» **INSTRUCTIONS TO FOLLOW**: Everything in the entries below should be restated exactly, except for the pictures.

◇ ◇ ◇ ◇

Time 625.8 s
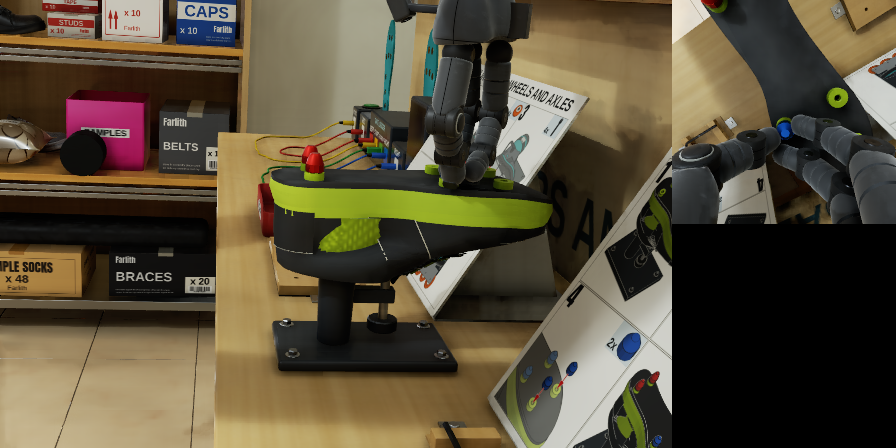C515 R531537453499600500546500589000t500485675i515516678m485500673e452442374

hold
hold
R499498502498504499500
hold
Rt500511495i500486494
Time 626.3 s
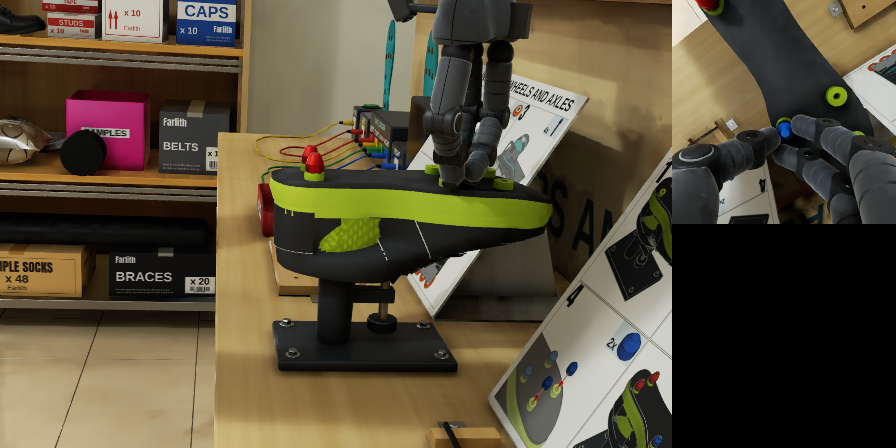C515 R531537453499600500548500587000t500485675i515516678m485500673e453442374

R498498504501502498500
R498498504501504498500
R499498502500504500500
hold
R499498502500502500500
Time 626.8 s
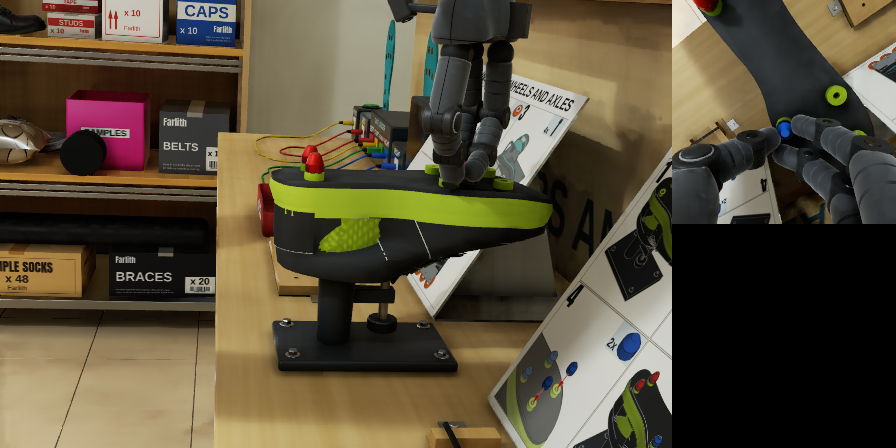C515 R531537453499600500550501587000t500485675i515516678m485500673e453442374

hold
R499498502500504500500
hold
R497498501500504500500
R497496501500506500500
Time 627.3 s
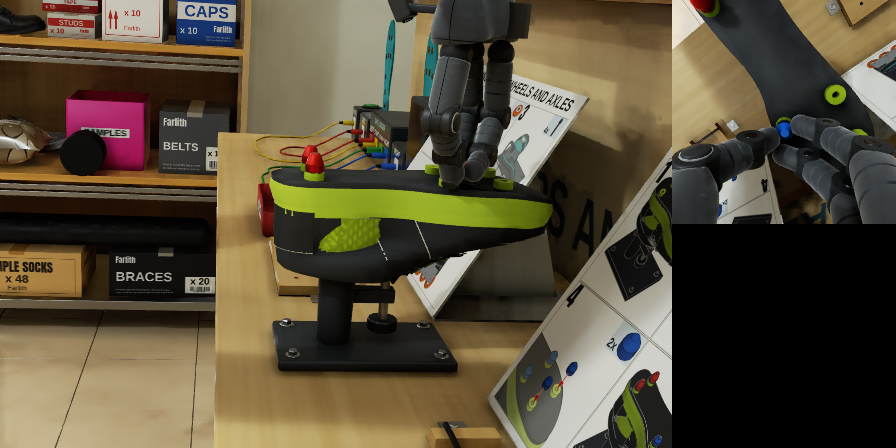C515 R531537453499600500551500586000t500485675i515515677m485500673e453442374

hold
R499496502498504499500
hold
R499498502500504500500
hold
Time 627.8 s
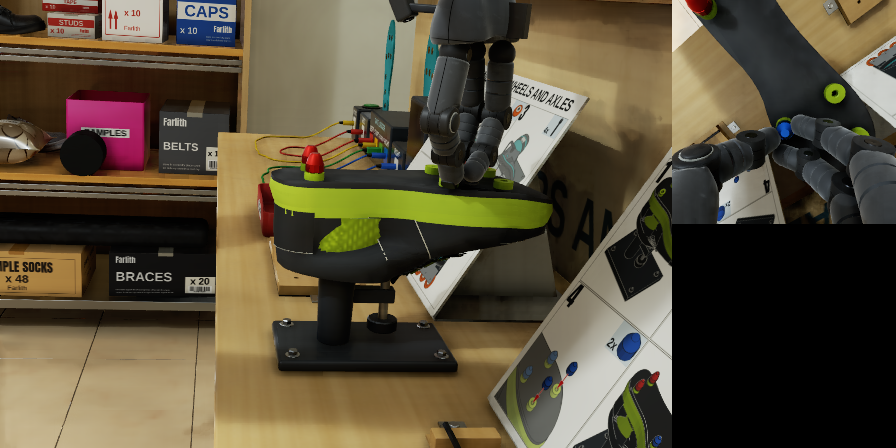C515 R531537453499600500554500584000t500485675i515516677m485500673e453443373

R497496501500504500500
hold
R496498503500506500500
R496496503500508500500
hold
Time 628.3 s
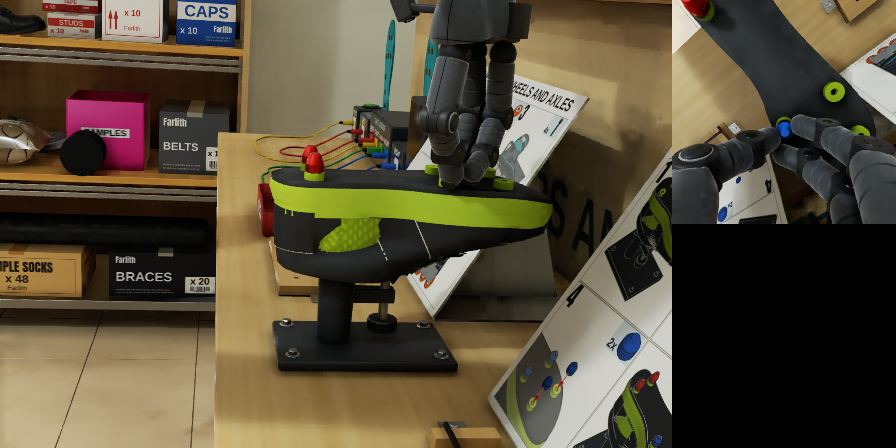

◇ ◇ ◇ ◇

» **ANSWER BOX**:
Time 625.8 s
C515 R531537453499600500546500589000t500485675i515516678m485500673e452442374

hold
hold
R499498502498504499500
hold
Rt500511495i500486494
Time 626.3 s
C515 R531537453499600500548500587000t500485675i515516678m485500673e453442374

R498498504501502498500
R498498504501504498500
R499498502500504500500
hold
R499498502500502500500
Time 626.8 s
C515 R531537453499600500550501587000t500485675i515516678m485500673e453442374

hold
R499498502500504500500
hold
R497498501500504500500
R497496501500506500500
Time 627.3 s
C515 R531537453499600500551500586000t500485675i515515677m485500673e453442374

hold
R499496502498504499500
hold
R499498502500504500500
hold
Time 627.8 s
C515 R531537453499600500554500584000t500485675i515516677m485500673e453443373

R497496501500504500500
hold
R496498503500506500500
R496496503500508500500
hold
Time 628.3 s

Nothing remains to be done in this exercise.